Wehringhausen. . Kriegsgefangene mussten während der NS-Zeit in der Accumulatorenfabrik in Wehringhausen arbeiten. Davon profitierte der Groß-Industrielle Günther Quandt, der das Werk in den 20er Jahren gekauft hatte. Über die Familie und ihre Vergangenheit referiert Prof. Joachim Scholtyseck am Donnerstag, 19. Januar, 19.30 Uhr.

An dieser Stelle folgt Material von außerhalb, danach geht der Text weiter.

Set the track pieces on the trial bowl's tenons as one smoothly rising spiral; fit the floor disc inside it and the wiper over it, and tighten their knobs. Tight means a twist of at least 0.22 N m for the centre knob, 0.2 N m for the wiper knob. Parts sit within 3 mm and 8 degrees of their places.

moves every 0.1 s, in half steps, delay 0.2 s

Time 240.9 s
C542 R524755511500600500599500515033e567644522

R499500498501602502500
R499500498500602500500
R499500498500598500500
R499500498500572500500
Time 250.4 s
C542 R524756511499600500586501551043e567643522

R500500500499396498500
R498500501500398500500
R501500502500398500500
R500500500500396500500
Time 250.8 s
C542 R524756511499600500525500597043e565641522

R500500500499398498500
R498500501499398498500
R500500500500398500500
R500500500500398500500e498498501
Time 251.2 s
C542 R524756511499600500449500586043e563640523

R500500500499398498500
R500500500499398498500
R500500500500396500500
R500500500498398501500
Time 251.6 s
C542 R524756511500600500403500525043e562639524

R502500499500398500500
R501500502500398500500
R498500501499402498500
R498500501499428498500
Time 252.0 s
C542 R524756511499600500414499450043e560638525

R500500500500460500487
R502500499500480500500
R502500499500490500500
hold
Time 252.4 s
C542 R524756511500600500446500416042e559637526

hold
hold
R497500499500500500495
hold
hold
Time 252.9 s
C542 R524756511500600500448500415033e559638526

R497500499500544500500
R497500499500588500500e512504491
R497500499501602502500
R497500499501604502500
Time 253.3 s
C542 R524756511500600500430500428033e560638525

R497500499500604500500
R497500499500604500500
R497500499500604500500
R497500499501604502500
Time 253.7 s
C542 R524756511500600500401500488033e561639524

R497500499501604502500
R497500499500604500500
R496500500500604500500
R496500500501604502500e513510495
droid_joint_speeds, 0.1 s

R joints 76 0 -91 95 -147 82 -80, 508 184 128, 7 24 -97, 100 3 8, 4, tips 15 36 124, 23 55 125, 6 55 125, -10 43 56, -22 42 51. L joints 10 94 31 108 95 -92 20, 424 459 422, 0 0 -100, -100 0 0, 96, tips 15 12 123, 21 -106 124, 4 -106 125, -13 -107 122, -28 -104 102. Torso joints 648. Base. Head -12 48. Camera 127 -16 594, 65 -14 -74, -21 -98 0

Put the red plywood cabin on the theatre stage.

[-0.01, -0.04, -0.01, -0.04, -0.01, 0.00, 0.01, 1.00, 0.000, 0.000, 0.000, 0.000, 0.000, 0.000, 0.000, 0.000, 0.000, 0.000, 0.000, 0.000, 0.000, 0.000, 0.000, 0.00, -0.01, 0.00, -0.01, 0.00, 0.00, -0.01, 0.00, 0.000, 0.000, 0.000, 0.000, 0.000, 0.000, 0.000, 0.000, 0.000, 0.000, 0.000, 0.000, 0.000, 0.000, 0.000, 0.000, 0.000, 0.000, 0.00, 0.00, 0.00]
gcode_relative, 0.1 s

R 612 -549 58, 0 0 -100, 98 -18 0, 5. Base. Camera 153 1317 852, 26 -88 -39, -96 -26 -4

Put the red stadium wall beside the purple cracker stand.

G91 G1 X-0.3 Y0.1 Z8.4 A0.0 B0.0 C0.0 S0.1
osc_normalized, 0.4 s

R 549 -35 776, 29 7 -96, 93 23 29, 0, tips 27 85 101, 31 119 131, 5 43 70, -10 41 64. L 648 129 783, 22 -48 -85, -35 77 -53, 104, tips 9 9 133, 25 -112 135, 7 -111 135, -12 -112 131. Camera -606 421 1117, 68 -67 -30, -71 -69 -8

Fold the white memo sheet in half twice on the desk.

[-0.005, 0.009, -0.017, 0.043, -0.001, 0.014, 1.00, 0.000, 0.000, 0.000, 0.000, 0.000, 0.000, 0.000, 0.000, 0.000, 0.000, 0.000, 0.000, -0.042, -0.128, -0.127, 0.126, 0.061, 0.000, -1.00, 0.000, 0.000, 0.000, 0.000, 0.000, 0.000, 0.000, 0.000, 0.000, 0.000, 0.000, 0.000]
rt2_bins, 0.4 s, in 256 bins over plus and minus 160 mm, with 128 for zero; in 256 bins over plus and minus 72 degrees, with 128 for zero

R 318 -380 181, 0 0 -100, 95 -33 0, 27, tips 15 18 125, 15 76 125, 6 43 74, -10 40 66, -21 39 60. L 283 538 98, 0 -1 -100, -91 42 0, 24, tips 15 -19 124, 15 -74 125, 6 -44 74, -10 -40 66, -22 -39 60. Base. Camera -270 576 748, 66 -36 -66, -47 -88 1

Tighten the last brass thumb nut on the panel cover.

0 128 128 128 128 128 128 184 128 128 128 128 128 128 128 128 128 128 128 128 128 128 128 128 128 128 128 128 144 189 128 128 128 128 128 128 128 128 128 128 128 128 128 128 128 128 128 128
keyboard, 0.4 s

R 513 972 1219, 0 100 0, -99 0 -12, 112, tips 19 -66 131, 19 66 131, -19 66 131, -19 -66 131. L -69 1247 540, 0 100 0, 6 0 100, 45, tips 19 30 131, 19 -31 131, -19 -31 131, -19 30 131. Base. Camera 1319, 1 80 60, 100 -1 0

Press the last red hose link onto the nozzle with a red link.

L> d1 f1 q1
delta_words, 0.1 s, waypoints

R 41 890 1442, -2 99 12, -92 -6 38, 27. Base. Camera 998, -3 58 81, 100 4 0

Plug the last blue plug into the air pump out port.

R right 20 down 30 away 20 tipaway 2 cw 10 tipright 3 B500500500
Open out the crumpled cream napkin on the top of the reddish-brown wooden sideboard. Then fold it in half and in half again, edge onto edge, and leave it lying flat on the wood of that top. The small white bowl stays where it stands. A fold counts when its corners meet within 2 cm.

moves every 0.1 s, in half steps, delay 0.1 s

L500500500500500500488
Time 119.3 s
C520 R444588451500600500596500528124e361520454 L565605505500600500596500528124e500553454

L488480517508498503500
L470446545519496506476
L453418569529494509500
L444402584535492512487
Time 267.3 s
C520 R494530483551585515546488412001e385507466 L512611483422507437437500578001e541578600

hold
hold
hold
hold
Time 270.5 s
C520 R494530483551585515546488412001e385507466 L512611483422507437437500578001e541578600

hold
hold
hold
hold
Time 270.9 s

Ein Konzentrationslager wurde neben ihrer Fabrik in Hannover-Stöcken errichtet. Kriegsgefangene mussten in ihren Werken unter härtesten Bedingungen schuften. Auch in der Accumulatoren Fabrik in Wehringhausen kamen sie zum Einsatz. Im Dritten Reich haben Günther und Herbert Quandt das Familienvermögen vergrößert. Darüber spricht der Historiker Prof. Joachim Scholtyseck am Donnerstag, 19. Januar, 19.30 Uhr, im Historischen Centrum.
Jahrzehnte haben Quandts Erben über diese dunklen Seiten der Familiengeschichte geschwiegen. Jetzt haben Mitglieder einer der reichsten Familien Deutschlands (geschätztes Vermögen: 20 Milliarden Euro) ihr Schweigen gebrochen.
Zwangsarbeiter beschäftigt
In einem Interview mit der Wochenzeitschrift Die Zeit haben Ende September Gabriele und Stefan Quandt (Großaktionär bei BMW) über ihren Großvater Günther gesprochen. Er war es, der die Unternehmensgruppe - darunter auch die Accumulatoren Fabrik (AFA) in Wehringhausen - in NS-Zeit ausbaute und Zwangsarbeiter in seinen Werken beschäftigte.
Maßgeblichen Anteil an den Erkenntnissen über Quandt und das im Volksmund nur Accu genannte Werk haben auch die Forschungen des Hagener Historikers Dr. Ralf Blank, der die Abteilung Geschichte, Archäologie und Geologie des Historischen Centrums leitet. „Das Schweigen der Quandts“ hieß eine preisgekrönte ARD-Dokumentation, die das Verhalten von Günther Quandt und Sohn Herbert im Dritten Reich anklagte und die die Autoren auch nach Hagen führte. Ein Film, für den auch Blank interviewt wurde, und der die Familie nach der Aussage ihres Sprechers so sehr bewegte, dass sie selbst den Bonner Historiker Prof. Scholtyseck mit einem Forschungsprojekt beauftragten. Ihm öffneten sie die Archive.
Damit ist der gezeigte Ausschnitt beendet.